In Trial 1, Grade 1 or 2 hypothyroidism occurred in 8% (21/268) of patients receiving OPDIVO and none of the 102 patients receiving chemotherapy. Grade 1 or 2 hyperthyroidism occurred in 3% (8/268) of patients receiving OPDIVO and 1% (1/102) of patients receiving chemotherapy. In Trial 3, hypothyroidism occurred in 4.3% (5/117) of patients receiving OPDIVO. Hyperthyroidism occurred in 1.7% (2/117) of patients, including one Grade 2 case. Monitor thyroid function prior to and periodically during treatment. Administer hormone replacement therapy for hypothyroidism. Initiate medical management for control of hyperthyroidism.

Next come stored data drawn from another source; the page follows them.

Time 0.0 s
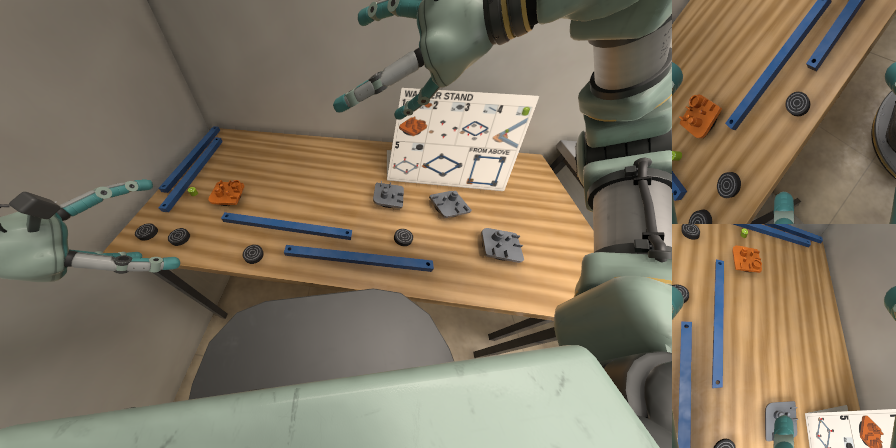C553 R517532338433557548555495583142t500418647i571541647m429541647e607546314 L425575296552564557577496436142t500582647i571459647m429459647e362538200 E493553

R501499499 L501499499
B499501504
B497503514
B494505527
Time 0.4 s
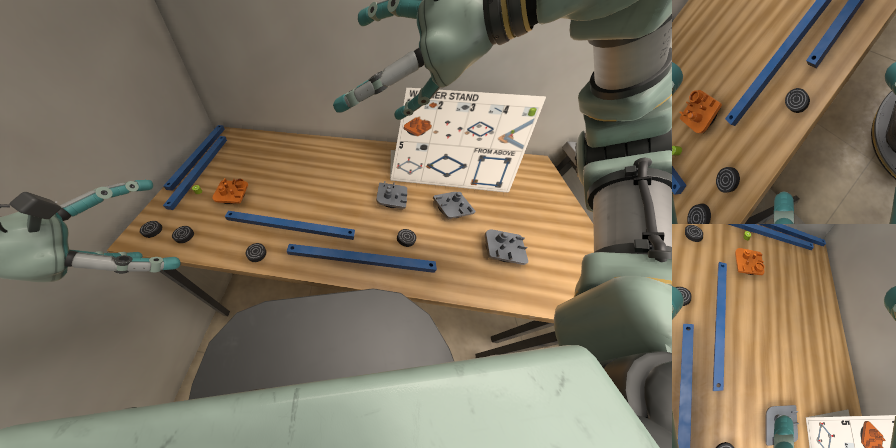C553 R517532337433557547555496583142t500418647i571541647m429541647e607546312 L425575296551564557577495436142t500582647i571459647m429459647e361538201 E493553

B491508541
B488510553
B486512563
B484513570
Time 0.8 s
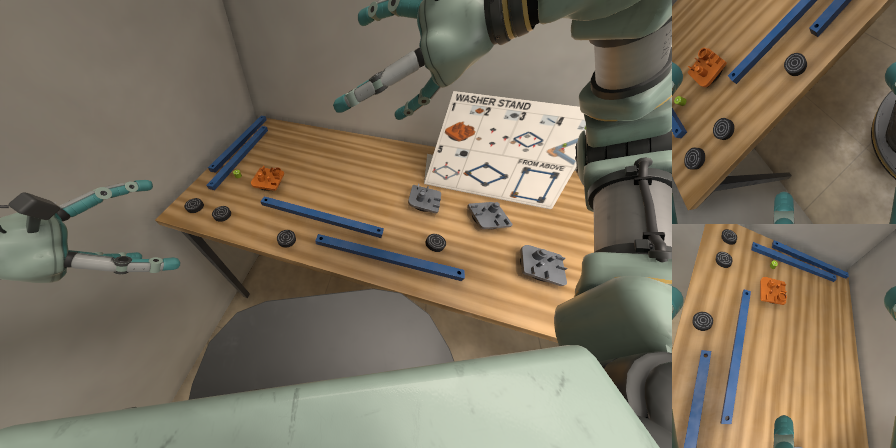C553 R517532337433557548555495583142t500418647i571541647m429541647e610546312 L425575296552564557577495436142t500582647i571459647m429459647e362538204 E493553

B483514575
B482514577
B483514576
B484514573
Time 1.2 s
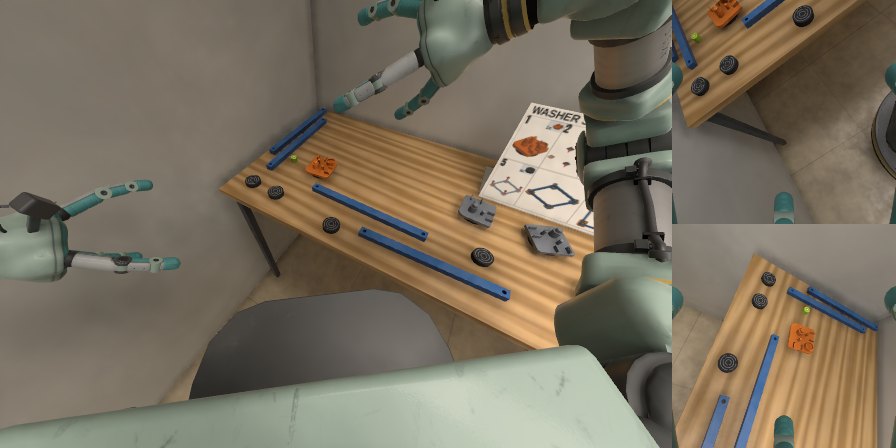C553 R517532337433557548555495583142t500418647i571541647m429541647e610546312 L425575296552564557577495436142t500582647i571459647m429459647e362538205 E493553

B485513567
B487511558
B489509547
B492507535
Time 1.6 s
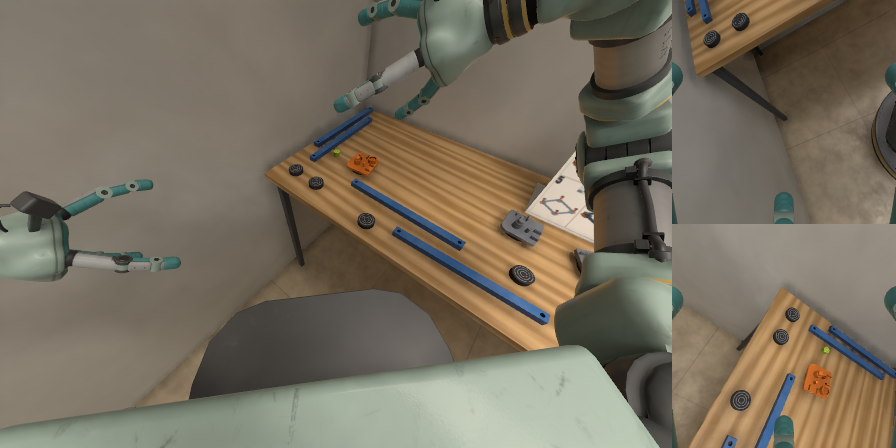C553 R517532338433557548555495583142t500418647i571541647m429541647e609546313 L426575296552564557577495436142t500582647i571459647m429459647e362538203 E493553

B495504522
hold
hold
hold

Other Immune-Mediated Adverse Reactions

In Trial 1 and 3 (n=385), the following clinically significant immune-mediated adverse reactions occurred in <2% of OPDIVO-treated patients: adrenal insufficiency, uveitis, pancreatitis, facial and abducens nerve paresis, demyeliniation, autoimmune neuropathy, motor dysfunction, and vasculitis. Across clinical trials of OPDIVO administered at doses 3 mg/kg and 10 mg/kg, additional clinically significant, immune-mediated adverse reactions were identified: hypophysitis, diabetic ketoacidosis, hypopituitarism, Guillain-Barré syndrome, and myasthenic syndrome. Based on the severity of adverse reaction, withhold OPDIVO, administer high-dose corticosteroids, and, if appropriate, initiate hormone- replacement therapy.

Embryofetal Toxicity

Based on its mechanism of action, OPDIVO can cause fetal harm when administered to a pregnant woman. Advise pregnant women of the potential risk to a fetus. Advise females of reproductive potential to use effective contraception during treatment with OPDIVO and for at least 5 months after the last dose of OPDIVO.

Lactation

It is not known whether OPDIVO is present in human milk. Because many drugs, including antibodies, are excreted in human milk and because of the potential for serious adverse reactions in nursing infants from OPDIVO, advise women to discontinue breastfeeding during treatment.

Serious Adverse Reactions

In Trial 1, serious adverse reactions occurred in 41% of patients receiving OPDIVO. Grade 3 and 4 adverse reactions occurred in 42% of patients receiving OPDIVO. The most frequent Grade 3 and 4 adverse drug reactions reported in 2% to <5% of patients receiving OPDIVO were abdominal pain, hyponatremia, increased aspartate aminotransferase, and increased lipase.
In Trial 3, serious adverse reactions occurred in 59% of patients receiving OPDIVO. The most frequent serious adverse drug reactions reported in ≥2% of patients were dyspnea, pneumonia, chronic obstructive pulmonary disease exacerbation, pneumonitis, hypercalcemia, pleural effusion, hemoptysis, and pain.
Common Adverse Reactions

The most common adverse reactions (≥20%) reported with OPDIVO in Trial 1 were rash (21%) and in Trial 3 were fatigue (50%), dyspnea (38%), musculoskeletal pain (36%), decreased appetite (35%), cough (32%), nausea (29%), and constipation (24%).